Unlicensed providers have no such training and no state-conducted background checks.

By law, however, unlicensed providers cannot run full child-care centers from their homes. The law says that an unlicensed provider cannot care for more than two families’ children on a regular basis.

Many of Durango’s child-care centers also offer curricula, so the children are learning as they’re being cared for. But for some, the main thing is not early education, but simply qualified care.

“In some cases, we have people who want to be here because they know the staff; they know our programs,” said Callie Temple, a teacher at Durango Early Learning Center. “And other people come because it’s the only place they can get.”


Persistence pays off

Jeanne Szczech was looking for a place where her two daughters could get a school experience.
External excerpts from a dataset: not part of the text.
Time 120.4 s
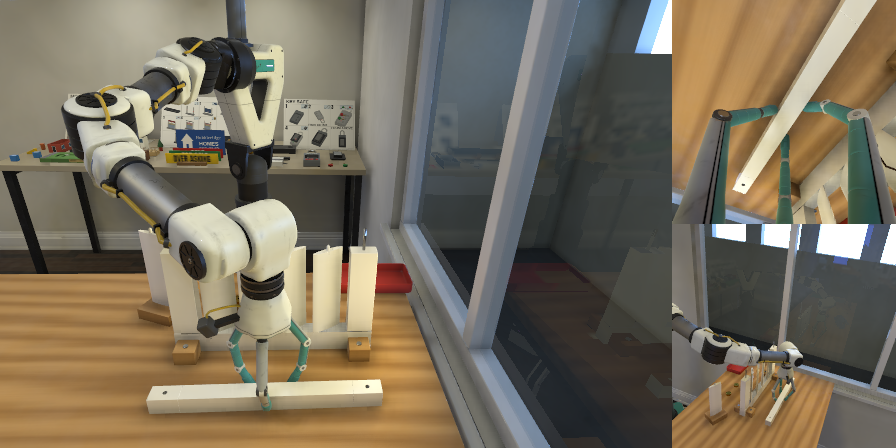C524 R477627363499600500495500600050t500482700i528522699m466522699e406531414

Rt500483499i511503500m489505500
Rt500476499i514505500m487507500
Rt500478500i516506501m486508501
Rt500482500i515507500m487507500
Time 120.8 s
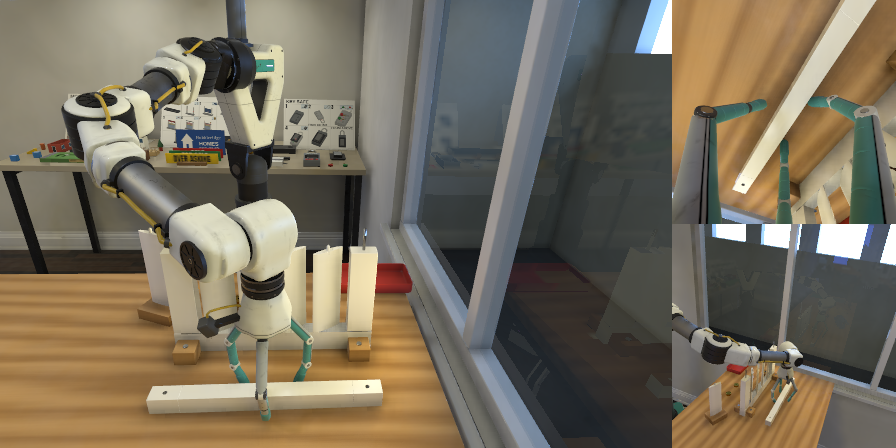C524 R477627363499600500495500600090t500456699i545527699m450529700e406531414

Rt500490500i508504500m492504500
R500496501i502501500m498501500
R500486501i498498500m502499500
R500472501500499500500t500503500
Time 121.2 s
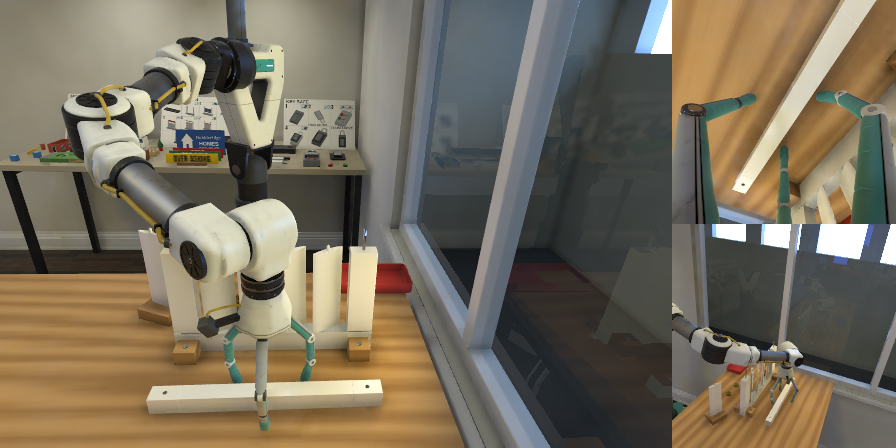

She moved to Durango in July from California, but started calling child-care centers in May. In California, waiting lists aren’t common, she said.

But here in Durango, Szczech’s persistence paid off.

“I called religiously every week so they would remember my name,” she said.

Her 4-year-old daughter got into the school in August, and her 2BD-year-old daughter started at the end of October.

Szczech, a mortgage broker who works from home, was lucky. Child care wasn’t imperative, but she wanted her two girls to have a school experience. They attend twice a week.

“People are on multiple lists,” she said. “I knew I had a great shot because I only needed two days a week. Five days a week, full time – that’s difficult.”

For many parents, it seems impossible, and all they can do is wait.